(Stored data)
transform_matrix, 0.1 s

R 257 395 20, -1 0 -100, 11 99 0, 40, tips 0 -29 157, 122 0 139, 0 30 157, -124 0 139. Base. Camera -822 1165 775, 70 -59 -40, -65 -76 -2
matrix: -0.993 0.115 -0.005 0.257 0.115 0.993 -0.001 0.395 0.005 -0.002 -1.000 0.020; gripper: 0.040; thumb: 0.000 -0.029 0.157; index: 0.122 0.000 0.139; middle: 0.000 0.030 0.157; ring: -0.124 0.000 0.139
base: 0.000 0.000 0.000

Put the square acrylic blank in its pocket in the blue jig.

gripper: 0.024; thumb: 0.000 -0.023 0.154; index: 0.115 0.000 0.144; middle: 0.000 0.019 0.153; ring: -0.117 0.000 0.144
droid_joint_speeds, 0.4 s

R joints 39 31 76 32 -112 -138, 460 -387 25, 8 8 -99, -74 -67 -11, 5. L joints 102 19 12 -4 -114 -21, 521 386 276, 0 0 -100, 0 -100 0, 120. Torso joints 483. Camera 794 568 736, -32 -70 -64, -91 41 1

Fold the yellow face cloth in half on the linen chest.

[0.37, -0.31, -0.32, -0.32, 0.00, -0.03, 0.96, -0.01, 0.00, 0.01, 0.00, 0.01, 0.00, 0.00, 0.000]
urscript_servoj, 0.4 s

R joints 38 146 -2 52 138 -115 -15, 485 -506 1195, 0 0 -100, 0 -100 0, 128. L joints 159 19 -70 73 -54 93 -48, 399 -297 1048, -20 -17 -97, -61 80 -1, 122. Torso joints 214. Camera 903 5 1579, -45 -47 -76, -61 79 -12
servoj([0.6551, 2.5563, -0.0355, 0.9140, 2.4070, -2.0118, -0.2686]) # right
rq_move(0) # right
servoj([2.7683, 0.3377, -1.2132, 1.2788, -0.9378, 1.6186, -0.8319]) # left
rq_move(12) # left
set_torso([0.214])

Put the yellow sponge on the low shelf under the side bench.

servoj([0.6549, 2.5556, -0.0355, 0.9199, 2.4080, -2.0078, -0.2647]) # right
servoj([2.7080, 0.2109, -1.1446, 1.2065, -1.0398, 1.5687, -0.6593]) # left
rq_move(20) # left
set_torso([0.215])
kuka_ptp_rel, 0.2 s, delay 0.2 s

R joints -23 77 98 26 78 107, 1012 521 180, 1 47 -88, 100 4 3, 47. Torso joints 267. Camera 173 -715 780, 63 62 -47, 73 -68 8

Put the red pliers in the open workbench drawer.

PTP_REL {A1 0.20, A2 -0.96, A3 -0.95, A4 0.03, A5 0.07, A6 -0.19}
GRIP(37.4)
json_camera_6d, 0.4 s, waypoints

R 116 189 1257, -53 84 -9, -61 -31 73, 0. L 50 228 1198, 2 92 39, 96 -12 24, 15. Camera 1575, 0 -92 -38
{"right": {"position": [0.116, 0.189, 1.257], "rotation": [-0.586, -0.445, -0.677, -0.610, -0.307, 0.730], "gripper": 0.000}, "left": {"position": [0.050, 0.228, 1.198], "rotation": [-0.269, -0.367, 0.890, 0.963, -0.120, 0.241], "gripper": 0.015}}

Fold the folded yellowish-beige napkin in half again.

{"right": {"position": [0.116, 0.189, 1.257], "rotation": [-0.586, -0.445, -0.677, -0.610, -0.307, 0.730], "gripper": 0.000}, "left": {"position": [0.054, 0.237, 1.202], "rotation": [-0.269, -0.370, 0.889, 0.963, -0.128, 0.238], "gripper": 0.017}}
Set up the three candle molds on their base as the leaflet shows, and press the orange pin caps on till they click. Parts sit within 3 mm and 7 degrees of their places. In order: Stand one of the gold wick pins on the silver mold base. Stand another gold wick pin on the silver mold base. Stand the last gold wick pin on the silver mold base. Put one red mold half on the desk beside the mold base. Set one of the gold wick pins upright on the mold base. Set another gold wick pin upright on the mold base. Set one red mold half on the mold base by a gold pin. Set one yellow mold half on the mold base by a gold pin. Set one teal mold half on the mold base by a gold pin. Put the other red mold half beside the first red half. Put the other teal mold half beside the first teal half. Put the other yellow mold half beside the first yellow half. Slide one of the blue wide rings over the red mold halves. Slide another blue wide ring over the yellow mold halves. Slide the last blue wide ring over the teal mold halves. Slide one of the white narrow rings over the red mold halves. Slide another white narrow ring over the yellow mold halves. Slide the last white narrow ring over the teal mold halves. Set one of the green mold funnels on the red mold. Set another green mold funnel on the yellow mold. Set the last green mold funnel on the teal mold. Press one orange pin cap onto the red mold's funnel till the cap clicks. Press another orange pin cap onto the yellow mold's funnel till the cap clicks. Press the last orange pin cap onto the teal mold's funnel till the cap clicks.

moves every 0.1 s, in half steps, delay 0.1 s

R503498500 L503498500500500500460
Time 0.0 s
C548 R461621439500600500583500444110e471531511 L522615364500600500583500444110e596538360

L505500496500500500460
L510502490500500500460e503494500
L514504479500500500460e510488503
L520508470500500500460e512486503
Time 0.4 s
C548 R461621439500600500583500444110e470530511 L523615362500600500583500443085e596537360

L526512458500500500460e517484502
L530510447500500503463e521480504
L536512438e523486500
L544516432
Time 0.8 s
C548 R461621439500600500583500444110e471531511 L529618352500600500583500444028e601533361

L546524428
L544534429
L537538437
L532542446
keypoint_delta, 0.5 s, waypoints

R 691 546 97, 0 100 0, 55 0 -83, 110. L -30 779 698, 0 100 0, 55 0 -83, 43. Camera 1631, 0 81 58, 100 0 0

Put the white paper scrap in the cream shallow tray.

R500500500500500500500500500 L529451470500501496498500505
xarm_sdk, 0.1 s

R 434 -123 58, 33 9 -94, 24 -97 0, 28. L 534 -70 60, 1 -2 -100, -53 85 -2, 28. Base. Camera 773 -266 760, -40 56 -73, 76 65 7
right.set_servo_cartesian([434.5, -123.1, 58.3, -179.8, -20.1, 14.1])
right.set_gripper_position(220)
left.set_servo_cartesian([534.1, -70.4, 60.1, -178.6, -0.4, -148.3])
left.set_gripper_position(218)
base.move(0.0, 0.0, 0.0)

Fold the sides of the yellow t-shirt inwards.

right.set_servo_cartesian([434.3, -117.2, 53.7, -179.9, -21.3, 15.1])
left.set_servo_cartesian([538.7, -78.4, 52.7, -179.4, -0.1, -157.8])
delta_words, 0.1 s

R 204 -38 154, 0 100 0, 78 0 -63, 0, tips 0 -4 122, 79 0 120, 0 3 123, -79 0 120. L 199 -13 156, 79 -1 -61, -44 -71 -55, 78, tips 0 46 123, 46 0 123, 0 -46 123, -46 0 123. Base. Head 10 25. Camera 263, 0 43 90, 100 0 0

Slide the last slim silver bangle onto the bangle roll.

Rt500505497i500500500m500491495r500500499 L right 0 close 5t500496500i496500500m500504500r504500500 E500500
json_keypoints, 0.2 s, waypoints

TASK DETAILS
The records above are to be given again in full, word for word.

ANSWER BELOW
transform_matrix, 0.1 s

R 257 395 20, -1 0 -100, 11 99 0, 40, tips 0 -29 157, 122 0 139, 0 30 157, -124 0 139. Base. Camera -822 1165 775, 70 -59 -40, -65 -76 -2
matrix: -0.993 0.115 -0.005 0.257 0.115 0.993 -0.001 0.395 0.005 -0.002 -1.000 0.020; gripper: 0.040; thumb: 0.000 -0.029 0.157; index: 0.122 0.000 0.139; middle: 0.000 0.030 0.157; ring: -0.124 0.000 0.139
base: 0.000 0.000 0.000

Put the square acrylic blank in its pocket in the blue jig.

gripper: 0.024; thumb: 0.000 -0.023 0.154; index: 0.115 0.000 0.144; middle: 0.000 0.019 0.153; ring: -0.117 0.000 0.144
droid_joint_speeds, 0.4 s

R joints 39 31 76 32 -112 -138, 460 -387 25, 8 8 -99, -74 -67 -11, 5. L joints 102 19 12 -4 -114 -21, 521 386 276, 0 0 -100, 0 -100 0, 120. Torso joints 483. Camera 794 568 736, -32 -70 -64, -91 41 1

Fold the yellow face cloth in half on the linen chest.

[0.37, -0.31, -0.32, -0.32, 0.00, -0.03, 0.96, -0.01, 0.00, 0.01, 0.00, 0.01, 0.00, 0.00, 0.000]
urscript_servoj, 0.4 s

R joints 38 146 -2 52 138 -115 -15, 485 -506 1195, 0 0 -100, 0 -100 0, 128. L joints 159 19 -70 73 -54 93 -48, 399 -297 1048, -20 -17 -97, -61 80 -1, 122. Torso joints 214. Camera 903 5 1579, -45 -47 -76, -61 79 -12
servoj([0.6551, 2.5563, -0.0355, 0.9140, 2.4070, -2.0118, -0.2686]) # right
rq_move(0) # right
servoj([2.7683, 0.3377, -1.2132, 1.2788, -0.9378, 1.6186, -0.8319]) # left
rq_move(12) # left
set_torso([0.214])

Put the yellow sponge on the low shelf under the side bench.

servoj([0.6549, 2.5556, -0.0355, 0.9199, 2.4080, -2.0078, -0.2647]) # right
servoj([2.7080, 0.2109, -1.1446, 1.2065, -1.0398, 1.5687, -0.6593]) # left
rq_move(20) # left
set_torso([0.215])
kuka_ptp_rel, 0.2 s, delay 0.2 s

R joints -23 77 98 26 78 107, 1012 521 180, 1 47 -88, 100 4 3, 47. Torso joints 267. Camera 173 -715 780, 63 62 -47, 73 -68 8

Put the red pliers in the open workbench drawer.

PTP_REL {A1 0.20, A2 -0.96, A3 -0.95, A4 0.03, A5 0.07, A6 -0.19}
GRIP(37.4)
json_camera_6d, 0.4 s, waypoints

R 116 189 1257, -53 84 -9, -61 -31 73, 0. L 50 228 1198, 2 92 39, 96 -12 24, 15. Camera 1575, 0 -92 -38
{"right": {"position": [0.116, 0.189, 1.257], "rotation": [-0.586, -0.445, -0.677, -0.610, -0.307, 0.730], "gripper": 0.000}, "left": {"position": [0.050, 0.228, 1.198], "rotation": [-0.269, -0.367, 0.890, 0.963, -0.120, 0.241], "gripper": 0.015}}

Fold the folded yellowish-beige napkin in half again.

{"right": {"position": [0.116, 0.189, 1.257], "rotation": [-0.586, -0.445, -0.677, -0.610, -0.307, 0.730], "gripper": 0.000}, "left": {"position": [0.054, 0.237, 1.202], "rotation": [-0.269, -0.370, 0.889, 0.963, -0.128, 0.238], "gripper": 0.017}}
Set up the three candle molds on their base as the leaflet shows, and press the orange pin caps on till they click. Parts sit within 3 mm and 7 degrees of their places. In order: Stand one of the gold wick pins on the silver mold base. Stand another gold wick pin on the silver mold base. Stand the last gold wick pin on the silver mold base. Put one red mold half on the desk beside the mold base. Set one of the gold wick pins upright on the mold base. Set another gold wick pin upright on the mold base. Set one red mold half on the mold base by a gold pin. Set one yellow mold half on the mold base by a gold pin. Set one teal mold half on the mold base by a gold pin. Put the other red mold half beside the first red half. Put the other teal mold half beside the first teal half. Put the other yellow mold half beside the first yellow half. Slide one of the blue wide rings over the red mold halves. Slide another blue wide ring over the yellow mold halves. Slide the last blue wide ring over the teal mold halves. Slide one of the white narrow rings over the red mold halves. Slide another white narrow ring over the yellow mold halves. Slide the last white narrow ring over the teal mold halves. Set one of the green mold funnels on the red mold. Set another green mold funnel on the yellow mold. Set the last green mold funnel on the teal mold. Press one orange pin cap onto the red mold's funnel till the cap clicks. Press another orange pin cap onto the yellow mold's funnel till the cap clicks. Press the last orange pin cap onto the teal mold's funnel till the cap clicks.

moves every 0.1 s, in half steps, delay 0.1 s

R503498500 L503498500500500500460
Time 0.0 s
C548 R461621439500600500583500444110e471531511 L522615364500600500583500444110e596538360

L505500496500500500460
L510502490500500500460e503494500
L514504479500500500460e510488503
L520508470500500500460e512486503
Time 0.4 s
C548 R461621439500600500583500444110e470530511 L523615362500600500583500443085e596537360

L526512458500500500460e517484502
L530510447500500503463e521480504
L536512438e523486500
L544516432
Time 0.8 s
C548 R461621439500600500583500444110e471531511 L529618352500600500583500444028e601533361

L546524428
L544534429
L537538437
L532542446
keypoint_delta, 0.5 s, waypoints

R 691 546 97, 0 100 0, 55 0 -83, 110. L -30 779 698, 0 100 0, 55 0 -83, 43. Camera 1631, 0 81 58, 100 0 0

Put the white paper scrap in the cream shallow tray.

R500500500500500500500500500 L529451470500501496498500505
xarm_sdk, 0.1 s

R 434 -123 58, 33 9 -94, 24 -97 0, 28. L 534 -70 60, 1 -2 -100, -53 85 -2, 28. Base. Camera 773 -266 760, -40 56 -73, 76 65 7
right.set_servo_cartesian([434.5, -123.1, 58.3, -179.8, -20.1, 14.1])
right.set_gripper_position(220)
left.set_servo_cartesian([534.1, -70.4, 60.1, -178.6, -0.4, -148.3])
left.set_gripper_position(218)
base.move(0.0, 0.0, 0.0)

Fold the sides of the yellow t-shirt inwards.

right.set_servo_cartesian([434.3, -117.2, 53.7, -179.9, -21.3, 15.1])
left.set_servo_cartesian([538.7, -78.4, 52.7, -179.4, -0.1, -157.8])
delta_words, 0.1 s

R 204 -38 154, 0 100 0, 78 0 -63, 0, tips 0 -4 122, 79 0 120, 0 3 123, -79 0 120. L 199 -13 156, 79 -1 -61, -44 -71 -55, 78, tips 0 46 123, 46 0 123, 0 -46 123, -46 0 123. Base. Head 10 25. Camera 263, 0 43 90, 100 0 0

Slide the last slim silver bangle onto the bangle roll.

Rt500505497i500500500m500491495r500500499 L right 0 close 5t500496500i496500500m500504500r504500500 E500500
json_keypoints, 0.2 s, waypoints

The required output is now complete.